I was struck by a plot theme in some of the early episodes that I think relates to a potent reality of the human experience. The episodes would center on Andy and his effort to teach his son Opie a life lesson such as honesty, and then later in the show Opie would innocently call Andy out on the same lesson in a conflict that Andy was dealing with. Andy would then try to explain to Opie that it was different because he was an adult and slowly but surely Andy realized that it wasn’t any different and that the principle was the same. For Andy, he believed that what was true for Opie the child wasn’t relevant to Andy the adult. This was a belief that was outside of Andy’s awareness until Opie called Andy on it and brought it to the forefront of Andy’s thinking.
These scenes reminded me of a question that we must ask ourselves. What beliefs do we have about who we are and how we interact with the world around us? What truths hold authority in our lives and where did they come from?
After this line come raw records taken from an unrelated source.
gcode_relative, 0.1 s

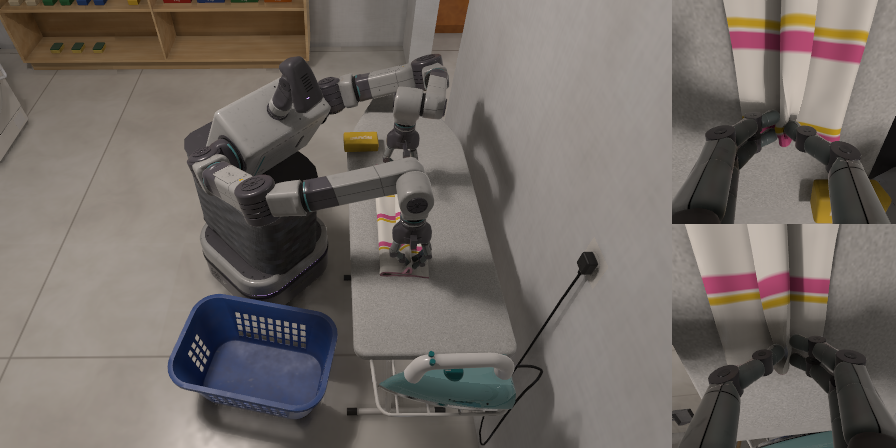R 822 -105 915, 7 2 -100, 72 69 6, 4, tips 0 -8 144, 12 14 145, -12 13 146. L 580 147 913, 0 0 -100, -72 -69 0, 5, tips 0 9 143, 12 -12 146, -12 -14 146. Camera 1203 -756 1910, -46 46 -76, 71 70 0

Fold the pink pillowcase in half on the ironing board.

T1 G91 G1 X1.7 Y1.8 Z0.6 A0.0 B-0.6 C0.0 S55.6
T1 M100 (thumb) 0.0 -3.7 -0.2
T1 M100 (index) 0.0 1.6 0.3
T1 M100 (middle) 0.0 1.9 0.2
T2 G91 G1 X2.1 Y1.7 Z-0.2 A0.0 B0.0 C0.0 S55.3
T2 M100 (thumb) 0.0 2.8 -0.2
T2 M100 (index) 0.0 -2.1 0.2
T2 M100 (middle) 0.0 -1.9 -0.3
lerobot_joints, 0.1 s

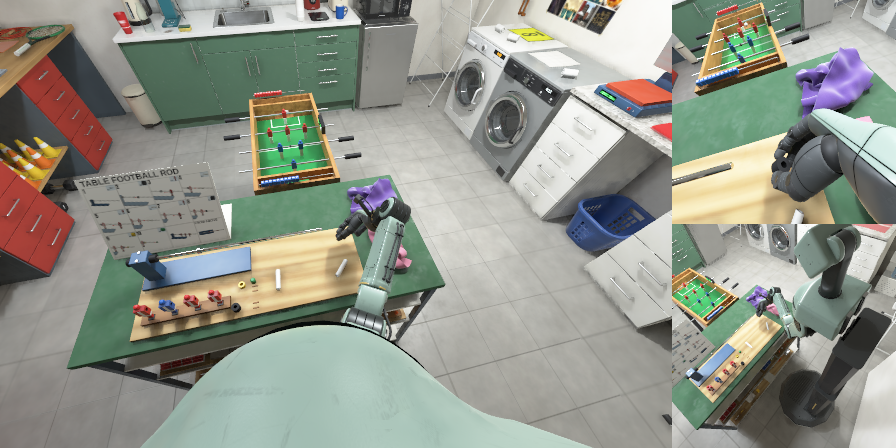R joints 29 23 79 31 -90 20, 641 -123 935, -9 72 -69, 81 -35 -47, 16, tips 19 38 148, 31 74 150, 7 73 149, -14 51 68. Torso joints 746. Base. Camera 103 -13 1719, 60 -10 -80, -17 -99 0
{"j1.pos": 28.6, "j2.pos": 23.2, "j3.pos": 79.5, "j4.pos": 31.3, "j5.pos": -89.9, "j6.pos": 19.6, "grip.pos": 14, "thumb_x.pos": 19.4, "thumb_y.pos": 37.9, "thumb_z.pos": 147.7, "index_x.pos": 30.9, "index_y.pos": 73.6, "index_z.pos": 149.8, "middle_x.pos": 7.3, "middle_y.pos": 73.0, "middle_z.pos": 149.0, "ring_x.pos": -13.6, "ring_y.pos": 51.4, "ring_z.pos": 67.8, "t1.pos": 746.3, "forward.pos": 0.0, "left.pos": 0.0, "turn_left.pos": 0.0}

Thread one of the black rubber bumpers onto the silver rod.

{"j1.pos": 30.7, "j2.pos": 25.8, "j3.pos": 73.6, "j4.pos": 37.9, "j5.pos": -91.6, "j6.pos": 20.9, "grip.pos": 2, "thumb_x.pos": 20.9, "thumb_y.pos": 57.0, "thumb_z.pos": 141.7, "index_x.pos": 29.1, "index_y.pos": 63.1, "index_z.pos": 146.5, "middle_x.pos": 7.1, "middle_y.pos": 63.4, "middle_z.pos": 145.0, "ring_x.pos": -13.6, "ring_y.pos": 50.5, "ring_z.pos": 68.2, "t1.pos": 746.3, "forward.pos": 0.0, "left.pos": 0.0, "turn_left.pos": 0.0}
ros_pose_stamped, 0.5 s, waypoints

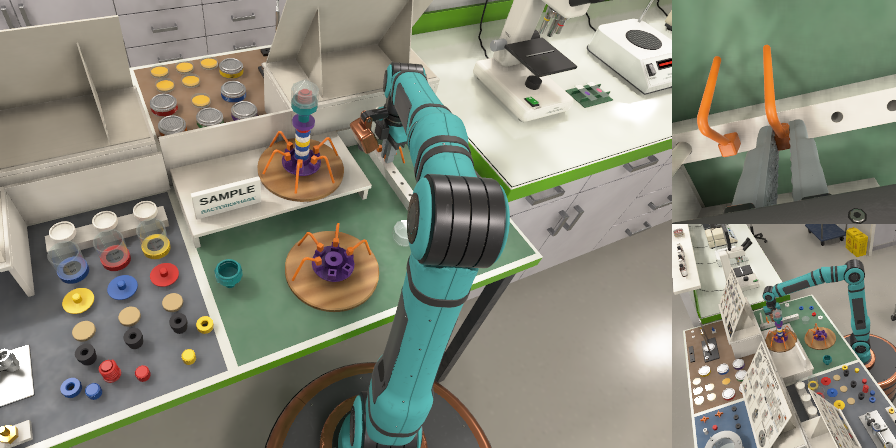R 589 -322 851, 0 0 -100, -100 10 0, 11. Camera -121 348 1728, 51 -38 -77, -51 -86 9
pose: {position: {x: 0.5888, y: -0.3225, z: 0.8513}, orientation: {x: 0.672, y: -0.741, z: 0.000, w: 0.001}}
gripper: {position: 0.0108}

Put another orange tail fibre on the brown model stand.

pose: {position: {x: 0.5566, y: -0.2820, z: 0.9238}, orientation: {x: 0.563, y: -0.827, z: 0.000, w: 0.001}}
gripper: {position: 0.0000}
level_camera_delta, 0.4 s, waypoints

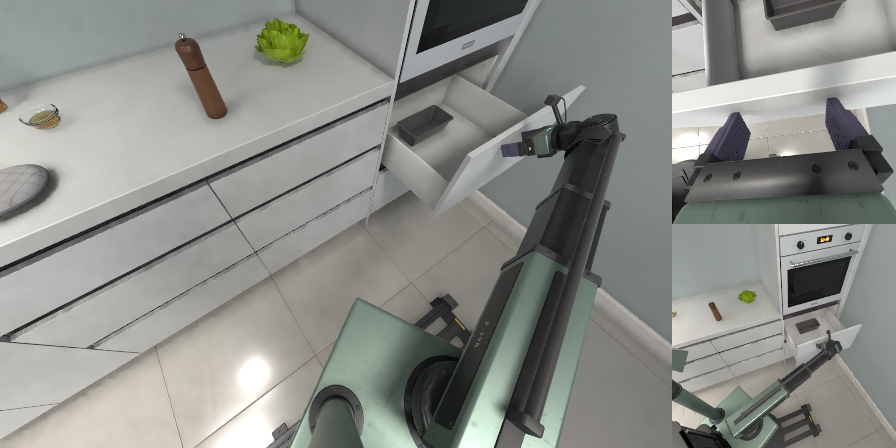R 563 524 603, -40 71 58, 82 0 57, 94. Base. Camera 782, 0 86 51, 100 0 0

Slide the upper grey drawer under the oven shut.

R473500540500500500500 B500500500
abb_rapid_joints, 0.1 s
Did they come from our parents, a teacher, something a mean kid said on the playground in 4th grade…and are they really true?
A beautiful part of our job and the counseling experience, is to help our clients understand and identify what beliefs they have about themselves and their world and how these beliefs might be causing them to live dysfunctional and unhealthy lives. Part of our calling is to help clients replace lies with truth and shift to a biblical understanding of who they are and how living out of that experience can change their lives.